Luego de un baño para quitar toda la tierra que la transpiración había adherido al cuerpo, a cenar, esta vez una tortilla de papas y churrasco, todo el que se pudiera tragar, porque lo que sobraba iba a los perros.
Después de la cena nos sentábamos un rato al aire libre en medio de un silencio alterado solo por el croar de ranas y sapos, y el ruido característico que emitían los grillos. Sobre nuestras cabezas, un cielo completamente negro salpicado de millones de estrellas. Era la via láctea que podía verse con total nitidez.
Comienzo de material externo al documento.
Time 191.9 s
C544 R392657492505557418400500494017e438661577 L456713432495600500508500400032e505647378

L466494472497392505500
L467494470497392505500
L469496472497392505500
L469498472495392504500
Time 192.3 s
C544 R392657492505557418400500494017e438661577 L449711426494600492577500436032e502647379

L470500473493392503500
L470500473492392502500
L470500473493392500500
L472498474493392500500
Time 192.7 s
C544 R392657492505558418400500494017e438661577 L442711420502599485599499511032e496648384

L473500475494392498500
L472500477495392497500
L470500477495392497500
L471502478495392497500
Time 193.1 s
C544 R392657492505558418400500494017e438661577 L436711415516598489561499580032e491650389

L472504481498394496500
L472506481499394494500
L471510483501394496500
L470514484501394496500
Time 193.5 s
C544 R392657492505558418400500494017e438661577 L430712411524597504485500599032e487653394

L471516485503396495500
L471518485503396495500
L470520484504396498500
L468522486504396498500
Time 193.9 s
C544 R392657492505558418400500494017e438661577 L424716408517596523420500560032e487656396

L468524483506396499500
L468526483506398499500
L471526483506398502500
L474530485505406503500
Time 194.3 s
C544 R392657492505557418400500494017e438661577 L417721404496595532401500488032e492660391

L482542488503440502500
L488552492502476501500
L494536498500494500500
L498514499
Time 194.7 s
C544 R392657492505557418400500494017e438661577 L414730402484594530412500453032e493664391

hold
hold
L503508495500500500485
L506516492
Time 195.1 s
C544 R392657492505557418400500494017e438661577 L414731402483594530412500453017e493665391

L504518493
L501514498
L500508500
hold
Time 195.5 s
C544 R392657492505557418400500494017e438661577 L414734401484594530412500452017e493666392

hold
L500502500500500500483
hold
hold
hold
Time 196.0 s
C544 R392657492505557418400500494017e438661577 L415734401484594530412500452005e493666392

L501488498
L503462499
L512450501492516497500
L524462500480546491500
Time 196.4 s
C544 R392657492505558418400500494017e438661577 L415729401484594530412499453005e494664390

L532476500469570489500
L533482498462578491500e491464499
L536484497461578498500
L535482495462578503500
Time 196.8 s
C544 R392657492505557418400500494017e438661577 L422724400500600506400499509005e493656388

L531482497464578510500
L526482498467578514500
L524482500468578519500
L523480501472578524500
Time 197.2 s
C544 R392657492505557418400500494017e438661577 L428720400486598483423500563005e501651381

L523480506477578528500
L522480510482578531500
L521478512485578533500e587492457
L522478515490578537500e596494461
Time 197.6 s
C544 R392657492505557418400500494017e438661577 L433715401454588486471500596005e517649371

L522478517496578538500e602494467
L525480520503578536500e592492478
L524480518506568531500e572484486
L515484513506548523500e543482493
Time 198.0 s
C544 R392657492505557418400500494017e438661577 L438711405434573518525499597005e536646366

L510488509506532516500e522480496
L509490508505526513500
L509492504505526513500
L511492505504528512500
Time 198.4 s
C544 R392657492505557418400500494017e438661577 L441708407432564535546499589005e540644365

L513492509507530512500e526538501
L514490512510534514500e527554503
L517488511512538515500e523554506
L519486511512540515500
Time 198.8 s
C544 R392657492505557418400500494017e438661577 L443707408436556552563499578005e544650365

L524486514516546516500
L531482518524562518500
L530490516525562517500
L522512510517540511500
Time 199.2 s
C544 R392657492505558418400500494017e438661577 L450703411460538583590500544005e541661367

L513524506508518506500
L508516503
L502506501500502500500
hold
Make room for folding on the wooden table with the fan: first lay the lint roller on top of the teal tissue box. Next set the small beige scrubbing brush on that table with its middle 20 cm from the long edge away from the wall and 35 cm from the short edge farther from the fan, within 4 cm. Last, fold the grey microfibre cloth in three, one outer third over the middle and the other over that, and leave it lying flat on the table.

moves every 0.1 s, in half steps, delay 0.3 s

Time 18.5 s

La naturaleza en toda su magnificencia.
Habían dado las diez cuando ya todos estábamos en la cama para un sueño interrumpido a veces por el ladrido lejano de algún perro. Así era un día cualquiera en el campo argentino. Los que han vivido siempre en ciudades no lo echan en falta porque no lo han conocido.
*
2 comentarios:
Como siempre, la pintura de estas vivencias me traen añoranzas. Mis hermanos y yo sólo pasábamos en el campo de mis abuelos cortas temporadas, para visitarlos a ellos, a mis tíos y primos. Recuerdo bien lo de arriar las vacas y el ordeñe, y los tazones de leche recién ordeñada!
Hola Marta. Leyendo tu comentario encontré la palabra que buscaba al escribir la nota: arrear las vacas (se te trabucó la I seguro). la voy a tener en cuenta.